El alcalde era la persona influyente, el cacique; él vendía allá, en la capital, los frutos de la
ganadera, y estaba, según fama, achinado de dinero. Al oír al párroco, el alcalde se santiguó
de asombro.  ¿Renunciar a la ganadera? ¡Pues si era lo que desde toda la vida, padres,
abuelos, bisabuelos, venían haciendo los de Penalouca para no morirse de necesidad!
¿Bastaba la pobre labor de la tierra para mantenerlos? Bien sabía el señor abad que no. Ni
aún pan había en la aldea, a no ser por la ganadera; claro, con el fruto de la ganadera se
había construido la Casa de Ayuntamiento; se había reparado la iglesia, que se caía ruinosa;
se habían redimido del sorteo los mozos, los brazos útiles; se había construido el
cementerio. No era posible ir contra una costumbre tan antigua y tan necesaria, y ninguno
de los abades anteriores habían ni pensado en ello, y Penalouca era Penalouca, gracias a la
ganadera...
  -¿Qué hacer, Dios mío, qué hacer?
Y el cura, al escuchar el fragor de los cordonazos, las tempestades de otoño que vienen
con los dos frailes, sintió que aquel conflicto ya dominaba su alma, que se volvía loco si
tuviese que arrostrar ante Él, que nos ve, la responsabilidad de haber consentido, inerte,
silencioso, tantas maldades...
Cierta espantosa noche de noviembre, el párroco se dio cuenta de que debía de haber
naufragio... Idas y venidas misteriosas en la aldea, sordos ruidos que salían de las casas,
sombras que se deslizaban rasando las paredes, alguna exclamación de mujer, alguna voz
argentina de niño... Penalouca iba a su crimen tutelar; Penalouca ya era la manada de lobos,
con dientes agudos y fauces ardientes, hambrientas... El párroco se alzó de la cama
temblando, se puso aprisa un abrigo y una bufanda, descolgó el Crucifijo de su cabecera y
echó a correr camino de la playa del Socorro.
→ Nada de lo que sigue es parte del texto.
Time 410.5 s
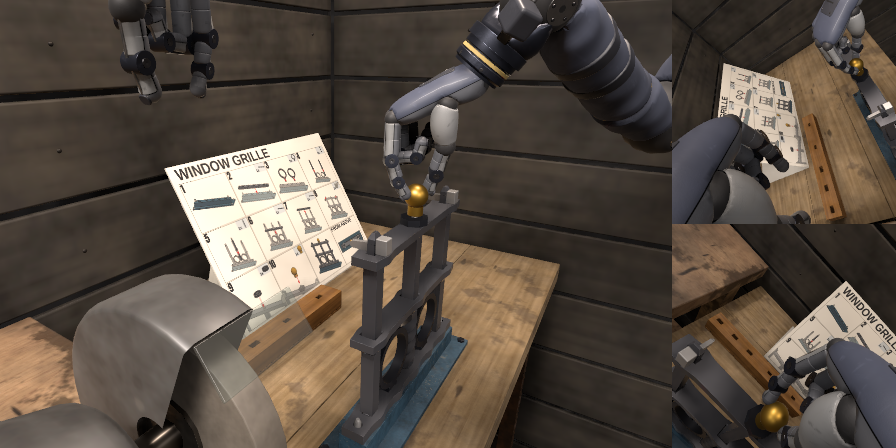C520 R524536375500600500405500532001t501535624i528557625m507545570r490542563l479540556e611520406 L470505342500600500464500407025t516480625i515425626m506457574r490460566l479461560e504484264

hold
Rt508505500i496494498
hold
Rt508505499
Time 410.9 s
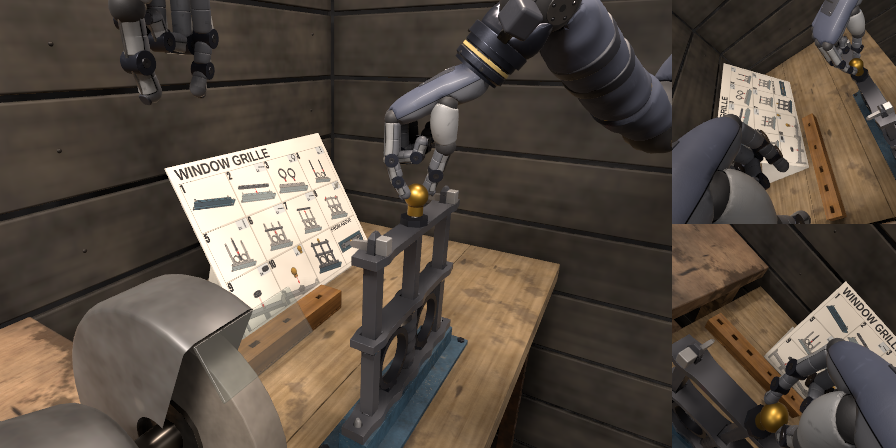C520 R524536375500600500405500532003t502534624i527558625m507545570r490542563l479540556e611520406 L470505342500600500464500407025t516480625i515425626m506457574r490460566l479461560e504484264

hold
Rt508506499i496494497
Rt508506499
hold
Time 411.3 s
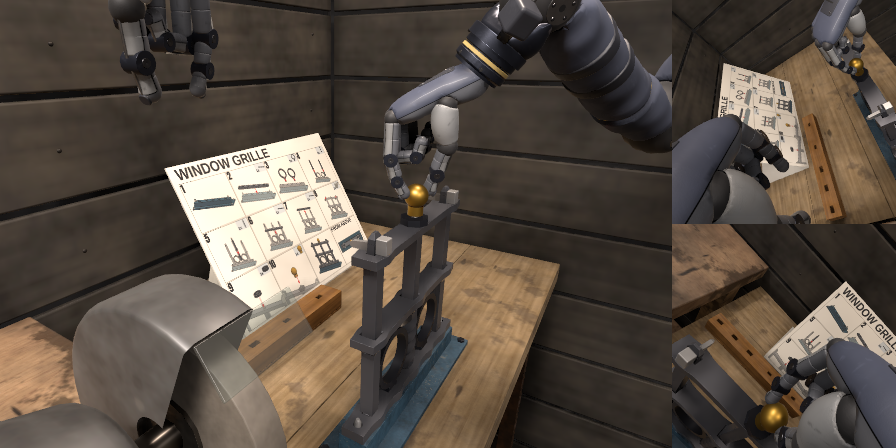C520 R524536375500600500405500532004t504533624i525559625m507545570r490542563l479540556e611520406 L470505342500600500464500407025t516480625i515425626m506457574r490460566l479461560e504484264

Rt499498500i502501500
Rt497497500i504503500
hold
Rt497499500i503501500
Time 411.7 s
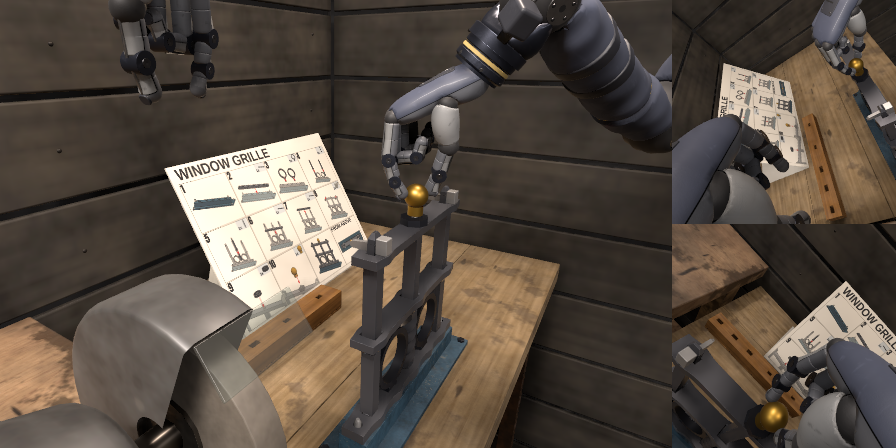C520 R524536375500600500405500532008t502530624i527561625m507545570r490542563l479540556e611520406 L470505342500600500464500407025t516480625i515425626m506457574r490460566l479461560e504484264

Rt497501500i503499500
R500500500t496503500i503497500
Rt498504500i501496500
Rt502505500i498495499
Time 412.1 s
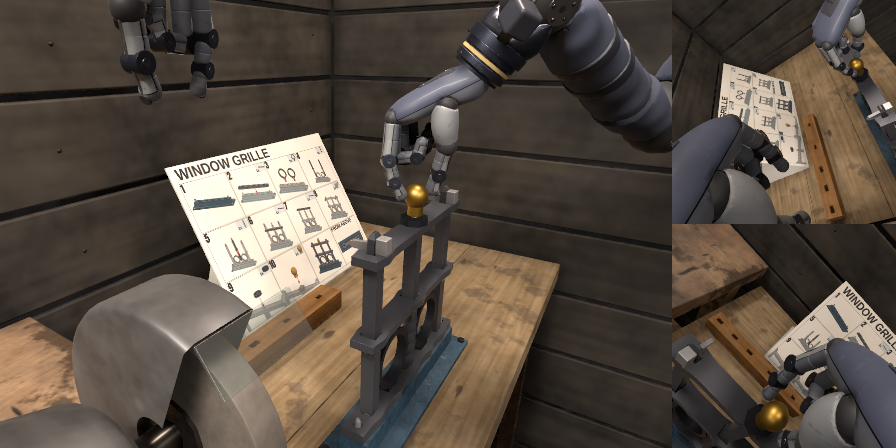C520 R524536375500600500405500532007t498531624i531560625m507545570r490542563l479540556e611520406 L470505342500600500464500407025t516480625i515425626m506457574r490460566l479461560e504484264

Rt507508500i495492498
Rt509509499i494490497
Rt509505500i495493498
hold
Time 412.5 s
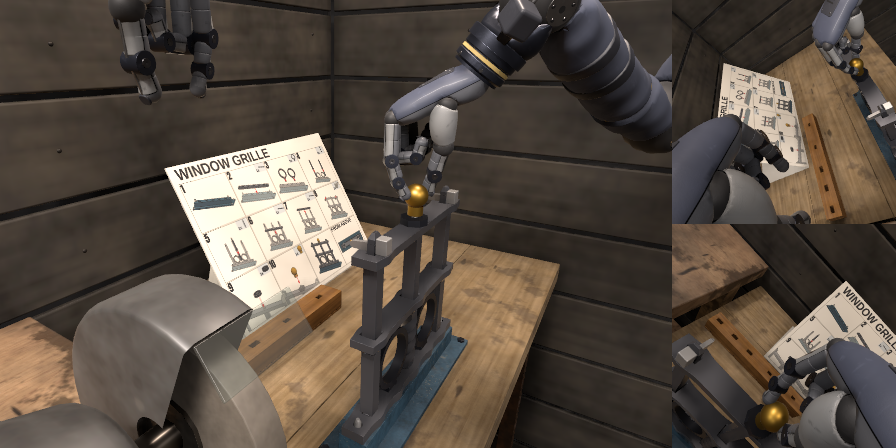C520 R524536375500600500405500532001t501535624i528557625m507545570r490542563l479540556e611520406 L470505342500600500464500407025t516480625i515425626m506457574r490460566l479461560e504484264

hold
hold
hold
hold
  Cuando desembocó en ella, el cuadro se le ofreció en su plenitud. La mar, tremendamente
embravecida, acababa de arrojar náufragos, sobre los cuales se encarnizaba, con guturales
gritos de triunfo, la chusma.
Al uno, después de romperle la cabeza de un garrotazo, le habían despojado de un
cinturón relleno de oro; al otro, le desnudaban, y con una mujer, joven aún, viva, 73
implorante, se disponían a hacer lo mismo. Arrodillada, lívida, la mujer pedía por Dios
compasión...
   El párroco alzó el Crucifijo y se lanzó entre las fieras.
-¡Atrás! ¡Aquí está Dios!  -gritó enarbolando la escultura-. ¡Dejen a esa mujer! ¡El que se
mueva está condenado!
Los aldeanos retrocedieron; un momento les subyugó la voz de su párroco, y les impuso el
gran Cristo cubierto de heridas, semejante al náufrago que yacía allí, desnudo, y
ensangrentado también. Pero el alcalde, vigilante, empedernido, fue el primero que desvió
al cura, blandiendo el garrote, profiriendo imprecaciones... Y la multitud siguió el impulso
y se defendió, ciega, en la confusión del instinto, en la furia del desenfreno pasional...
Pocos días después salió a la orilla, con los de los náufragos, el cuerpo del párroco, que
presentaba varias heridas. También él había ido a la ganadera.